If using Linux system, you can run the following commands to download Chrome browser and ChromeDriver, this will also include the path setup:
wget https://dl.google.com/linux/direct/google-chrome-stable_current_amd64.deb
sudo dpkg -i google-chrome-stable_current_amd64.deb; sudo apt-get -fy install
CHROMEDRIVERV=$(curl https://chromedriver.storage.googleapis.com/LATEST_RELEASE)
wget https://chromedriver.storage.googleapis.com/${CHROMEDRIVERV}/chromedriver_linux64.zip
unset CHROMEDRIVERV
unzip chromedriver_linux64.zip
sudo mv chromedriver /usr/bin/chromedriver
sudo chown root:root /usr/bin/chromedriver
sudo chmod +x /usr/bin/chromedriver
❗ NOTE: If using MacOS with an ARM processor (M1 chip), run local NL server before running the tests:
./run_nl_server.sh -p 6060
./run_test.sh -a
cd static
npm test . -- -u
The autopush instance(autopush.datacommons.org) always has the latest code and data. For this to happen in other dev/demo instance, in a clean git checkout, simply run:
./script/deploy_latest.sh <ENV_NAME> <REGION>
-
[Optional] Update variables in 'env' of 'Flask' configurations in .vscode/launch.json as needed.
-
In the left hand side menu of VS Code, click on "Run and Debug".
-
On top of the "Run and Debug" pane, select "DC Website Flask" and click on the green "Play" button.
-
In "DEBUG CONSOLE" (not "TERMINAL"), check the server logs show up.
This brings up Flask server from the debugger. Now you can set break point and inspect variables from the debugger pane.
TIPS: you can inspect variable in the botton of "DEBUG CONSOLE" window.
A full tutorial of debugging Flask app in Visual Studio Code is in here.
-
Update server/config/chart_config/
<category>.json
with the new chart.{ "category": "", // The top level category this chart belongs to. Order of charts in the spec matters. "topic": "", // Strongly encouraged - A page-level grouping for this chart. "titleId": "", // Strictly for translation purposes. "title": "", // Default (EN) display string "description": "", // Strictly for translation purposes. "statsVars": [""], // List of stat vars to include in the chart "isOverview": true, // Optional - default false. If the chart should be added to the overview page. "isChoropleth": true, // Optional - default false. If a map should be used to display the data "unit": "", "scaling": 100, "relatedChart": { // Defined if there should be comparison charts added // All chart fields from above can be specified. If unspecified, it will be inherited. } }
-
Update related files.
-
If adding a new category, create a new config file in server/chart_config and add the new category to:
-
If a new stat var is introduced, also update:
- Labels that appear as chips under comparison charts: static/js/i18n/strings/en/stats_var_labels.json
- Titles on ranking pages: static/js/i18n/strings/en/stats_var_titles.json
- New stat vars which have not been cached: NEW_STAT_VARS
-
If a new unit is required, update:
- static/js/i18n/i18n.tsx
- static/js/i18n/strings/*/units.json (with display names and labels for the unit in ALL languages)

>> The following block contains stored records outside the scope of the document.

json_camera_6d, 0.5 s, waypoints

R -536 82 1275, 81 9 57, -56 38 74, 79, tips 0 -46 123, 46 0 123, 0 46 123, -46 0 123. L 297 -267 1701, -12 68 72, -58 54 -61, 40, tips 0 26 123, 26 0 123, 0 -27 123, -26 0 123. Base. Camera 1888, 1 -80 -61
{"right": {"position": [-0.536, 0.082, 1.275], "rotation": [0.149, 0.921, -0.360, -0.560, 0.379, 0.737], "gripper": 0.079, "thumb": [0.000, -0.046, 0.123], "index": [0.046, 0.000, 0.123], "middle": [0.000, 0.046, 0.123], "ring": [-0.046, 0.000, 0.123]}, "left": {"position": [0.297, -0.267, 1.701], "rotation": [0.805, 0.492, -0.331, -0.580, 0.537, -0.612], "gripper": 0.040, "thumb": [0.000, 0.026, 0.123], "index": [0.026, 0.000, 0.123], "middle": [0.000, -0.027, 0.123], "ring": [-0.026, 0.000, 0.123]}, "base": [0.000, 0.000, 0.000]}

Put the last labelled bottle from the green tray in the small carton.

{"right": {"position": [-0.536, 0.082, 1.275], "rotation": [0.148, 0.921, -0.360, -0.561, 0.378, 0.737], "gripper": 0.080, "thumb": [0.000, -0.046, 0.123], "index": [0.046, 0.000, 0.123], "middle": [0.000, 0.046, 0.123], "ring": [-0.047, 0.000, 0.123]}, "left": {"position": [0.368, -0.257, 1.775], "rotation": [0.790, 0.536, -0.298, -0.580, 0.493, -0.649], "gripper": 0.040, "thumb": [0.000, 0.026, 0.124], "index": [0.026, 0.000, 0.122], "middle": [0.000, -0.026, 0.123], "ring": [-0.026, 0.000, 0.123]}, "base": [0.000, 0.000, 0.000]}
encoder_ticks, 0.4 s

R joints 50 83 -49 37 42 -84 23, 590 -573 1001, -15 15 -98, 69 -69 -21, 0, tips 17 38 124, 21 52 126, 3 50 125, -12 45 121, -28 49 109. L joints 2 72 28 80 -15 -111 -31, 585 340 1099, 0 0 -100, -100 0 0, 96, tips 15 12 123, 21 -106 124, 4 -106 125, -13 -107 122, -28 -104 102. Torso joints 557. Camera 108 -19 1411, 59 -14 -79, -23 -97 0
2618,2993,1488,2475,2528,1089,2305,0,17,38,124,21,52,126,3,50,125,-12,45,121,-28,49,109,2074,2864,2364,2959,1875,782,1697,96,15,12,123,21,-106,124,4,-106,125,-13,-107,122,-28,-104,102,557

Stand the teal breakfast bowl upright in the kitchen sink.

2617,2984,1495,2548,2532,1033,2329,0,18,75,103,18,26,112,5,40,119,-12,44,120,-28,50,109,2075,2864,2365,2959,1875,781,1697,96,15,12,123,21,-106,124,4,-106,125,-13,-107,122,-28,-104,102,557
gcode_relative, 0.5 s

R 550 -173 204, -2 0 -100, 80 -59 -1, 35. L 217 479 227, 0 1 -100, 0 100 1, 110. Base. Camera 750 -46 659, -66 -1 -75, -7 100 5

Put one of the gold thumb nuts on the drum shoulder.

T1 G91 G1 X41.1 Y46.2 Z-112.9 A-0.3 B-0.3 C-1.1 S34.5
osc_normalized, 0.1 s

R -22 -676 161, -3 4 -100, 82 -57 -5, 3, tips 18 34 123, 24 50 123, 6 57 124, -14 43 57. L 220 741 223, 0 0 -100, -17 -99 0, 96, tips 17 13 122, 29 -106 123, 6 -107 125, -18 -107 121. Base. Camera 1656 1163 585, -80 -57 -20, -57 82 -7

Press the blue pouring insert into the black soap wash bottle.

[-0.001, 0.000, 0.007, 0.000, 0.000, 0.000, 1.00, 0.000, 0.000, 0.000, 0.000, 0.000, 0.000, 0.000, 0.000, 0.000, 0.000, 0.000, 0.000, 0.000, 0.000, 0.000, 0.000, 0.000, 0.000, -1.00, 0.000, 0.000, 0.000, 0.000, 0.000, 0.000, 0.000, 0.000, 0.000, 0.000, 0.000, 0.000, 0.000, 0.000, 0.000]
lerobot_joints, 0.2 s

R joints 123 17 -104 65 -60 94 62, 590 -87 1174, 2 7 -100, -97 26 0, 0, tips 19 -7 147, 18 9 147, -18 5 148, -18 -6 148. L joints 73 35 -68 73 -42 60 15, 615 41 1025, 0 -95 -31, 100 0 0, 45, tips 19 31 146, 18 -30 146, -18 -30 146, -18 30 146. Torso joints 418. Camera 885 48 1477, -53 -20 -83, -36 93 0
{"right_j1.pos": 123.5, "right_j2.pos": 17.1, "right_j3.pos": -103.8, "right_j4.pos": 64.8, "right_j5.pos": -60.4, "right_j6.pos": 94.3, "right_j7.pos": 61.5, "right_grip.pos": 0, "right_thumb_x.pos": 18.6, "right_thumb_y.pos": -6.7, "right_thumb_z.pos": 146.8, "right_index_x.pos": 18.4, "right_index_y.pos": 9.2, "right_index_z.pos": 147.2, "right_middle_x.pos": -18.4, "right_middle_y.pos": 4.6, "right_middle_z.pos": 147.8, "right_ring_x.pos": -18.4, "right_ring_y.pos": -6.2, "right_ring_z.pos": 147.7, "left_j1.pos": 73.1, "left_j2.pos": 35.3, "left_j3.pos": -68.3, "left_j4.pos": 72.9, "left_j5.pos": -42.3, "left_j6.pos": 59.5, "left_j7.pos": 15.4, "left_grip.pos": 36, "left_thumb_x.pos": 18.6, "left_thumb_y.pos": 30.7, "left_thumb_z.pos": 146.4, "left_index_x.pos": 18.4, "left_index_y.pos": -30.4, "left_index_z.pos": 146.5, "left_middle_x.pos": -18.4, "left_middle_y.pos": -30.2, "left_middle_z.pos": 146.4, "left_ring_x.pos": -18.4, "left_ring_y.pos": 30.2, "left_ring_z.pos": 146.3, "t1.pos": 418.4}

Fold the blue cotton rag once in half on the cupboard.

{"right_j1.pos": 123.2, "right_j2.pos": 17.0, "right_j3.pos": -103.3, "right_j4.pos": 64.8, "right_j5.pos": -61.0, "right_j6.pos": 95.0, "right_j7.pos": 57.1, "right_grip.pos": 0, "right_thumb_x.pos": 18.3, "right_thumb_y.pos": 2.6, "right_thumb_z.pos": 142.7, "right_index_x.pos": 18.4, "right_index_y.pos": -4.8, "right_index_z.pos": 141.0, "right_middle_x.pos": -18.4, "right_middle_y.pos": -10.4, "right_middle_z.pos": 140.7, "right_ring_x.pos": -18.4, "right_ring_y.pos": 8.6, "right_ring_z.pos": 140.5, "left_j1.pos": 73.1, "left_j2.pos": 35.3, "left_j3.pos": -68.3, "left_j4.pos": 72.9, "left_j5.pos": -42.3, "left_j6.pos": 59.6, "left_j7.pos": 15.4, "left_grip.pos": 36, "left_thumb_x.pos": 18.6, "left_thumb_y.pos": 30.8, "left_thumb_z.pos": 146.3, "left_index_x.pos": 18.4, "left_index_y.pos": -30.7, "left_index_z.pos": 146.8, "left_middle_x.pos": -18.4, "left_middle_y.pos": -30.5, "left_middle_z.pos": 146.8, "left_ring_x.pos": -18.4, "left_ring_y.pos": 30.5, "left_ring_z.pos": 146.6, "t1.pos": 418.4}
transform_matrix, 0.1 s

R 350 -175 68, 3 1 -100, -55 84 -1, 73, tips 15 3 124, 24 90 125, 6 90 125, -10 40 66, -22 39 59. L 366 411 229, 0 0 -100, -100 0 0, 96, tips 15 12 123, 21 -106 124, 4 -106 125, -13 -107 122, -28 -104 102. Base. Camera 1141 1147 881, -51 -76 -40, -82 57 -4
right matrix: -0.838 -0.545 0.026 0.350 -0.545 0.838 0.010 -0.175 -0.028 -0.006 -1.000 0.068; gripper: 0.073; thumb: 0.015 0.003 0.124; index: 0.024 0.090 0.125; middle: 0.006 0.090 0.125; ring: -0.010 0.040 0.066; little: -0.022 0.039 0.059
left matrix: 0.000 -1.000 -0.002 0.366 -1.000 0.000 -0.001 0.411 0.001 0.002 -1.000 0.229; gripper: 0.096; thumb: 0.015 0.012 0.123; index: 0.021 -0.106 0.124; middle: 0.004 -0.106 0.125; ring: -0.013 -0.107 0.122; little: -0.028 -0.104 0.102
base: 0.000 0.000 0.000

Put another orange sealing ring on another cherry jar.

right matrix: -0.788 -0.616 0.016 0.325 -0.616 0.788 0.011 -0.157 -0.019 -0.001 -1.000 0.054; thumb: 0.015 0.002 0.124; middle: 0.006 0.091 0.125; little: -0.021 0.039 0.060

Note: Please add very detailed descriptions to guide our translators. See localization.md for more details.
-
-
Run these commands:
./scripts/extract_messages.sh ./scripts/compile_messages.sh
-
IMPORTANT: Manually restart Flask to reload the config and translations. Most likely, this means re-running
run_server.py
-
Test the data on a place page!
-
Disable headless mode in webdriver to follow the test in Chrome. Chrome features like the dev inspector are available in this mode which is useful combined with
sleep()
to give you time to inspect the page. To enter this mode, comment out this line in base.py:chrome_options.add_argument('--headless')
-
Another option is to save a screenshot at various points of the test:
self.driver.save_screenshot(filename)
The GKE configuration is stored here.
Redis memcache is used for production deployment. Each cluster has a Redis instance located in the same region.
To test .yaml cloudbuild files, you can use cloud-build-local to dry run the file before actually pushing. Find documentation for how to install and use cloud-build-local here.